Well I'm just a chatty Melissa today arent I!? LOL! I should go out and clean out the garage. I hope everyone has a fantastic day today!!! Be good to yourself!!

~melissa

Butterfly50 10-28-2006 03:21 PM

Thanks Melissa that little piece I wrote wont even cover the first page I written. Took my DD's to my sisters house last night they are helping her get ready for the halloween party she is having tonight . My Oldest called me crying because she Hurt her leg in GYm Thursday and Now it is hurting her again so I will be making a trip to the doctors office tomorrow to see whats up with her leg. Its kinda scarry that is how my sons problems started. I would be realy freaked out if that was to happen to her too. well I guess I better be getting last minute stuff done here. My hubby is on the couch taking a nap before we go. Catch all later.

Hun.e.B 10-28-2006 03:37 PM

I hope your dd is okay Bonnie! Let us know if they come up with anything. A nap huh...must be nice! LOL!! Have a great rest of the day!

~melissa

AlaskanMelody 10-28-2006 09:33 PM

Good Afternoon Ladies,

Wow, I thought for sure I posted yesterday. It was crazy. I know I got on a couple times and read the posts but apparently I had to get off before I actually posted. Ugh.

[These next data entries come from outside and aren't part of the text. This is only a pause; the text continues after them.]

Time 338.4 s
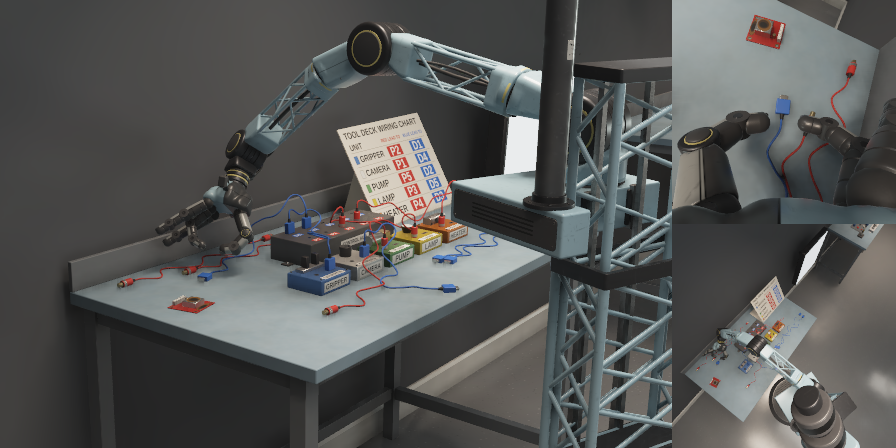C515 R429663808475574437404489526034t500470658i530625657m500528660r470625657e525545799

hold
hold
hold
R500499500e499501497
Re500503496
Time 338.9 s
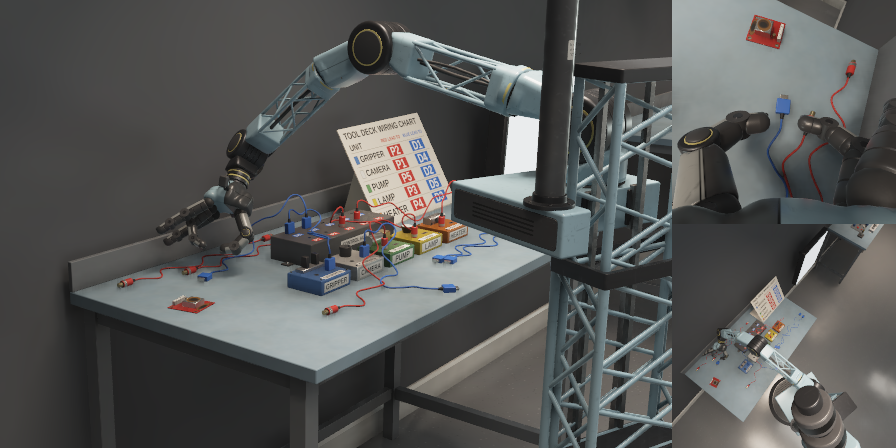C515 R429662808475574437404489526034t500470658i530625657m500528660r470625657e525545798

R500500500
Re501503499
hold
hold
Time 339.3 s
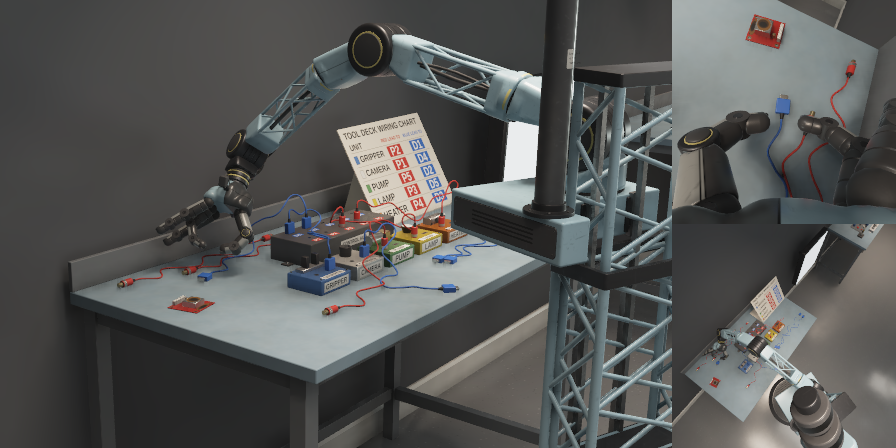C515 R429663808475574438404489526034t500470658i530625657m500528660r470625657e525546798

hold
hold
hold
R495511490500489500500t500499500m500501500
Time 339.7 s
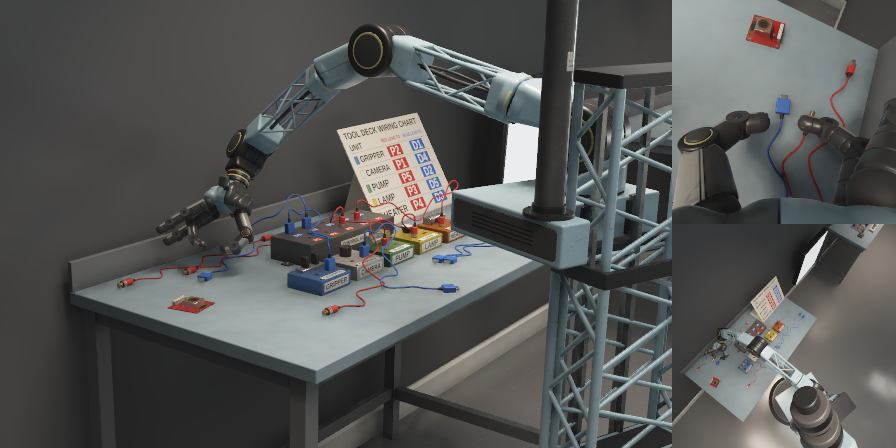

The bad news is that I did eat a Dove ice cream bar the other night. The good news is that is ALL I ate! LOL AND, I went and checked out CURVES yesterday. I really liked it. I dn't want to spend the money until DH starts working again but it should be good to go in a week or two.

We spent today looking at houses. Housing here is very esxpensive. We looked at one that was really nice, but right on a main road. I'm not thrilled with that. We'll keep looking.

Food has been okay today. Nothing terrible. I need to up the water though now that we're home for the day/evening. I swear I'll find my groove again soon.

Melissa - Did you go to the corn maze? There was an awesome one where we used to live. Hope you had a good time if you decided to go and the leg didn't give you trouble.

Bonnie - Journaling is amazing isn't it? I've been doing some serious reflection the last six months too - trying to figure out why I am the way I am. Who I am. It can be very powerful. I wish you luck in your journey.

Sara - Those workouts are getting better and better eh! Great job!

Deb - WOO HOO on those two pounds!

Danielle - The new approach is going well eh? Excellent. I wouldn't always worry about missing a weigh in - I like to use other factors too!

I better get off here and think about getting some dinner going. Hope you're all having a great weekend.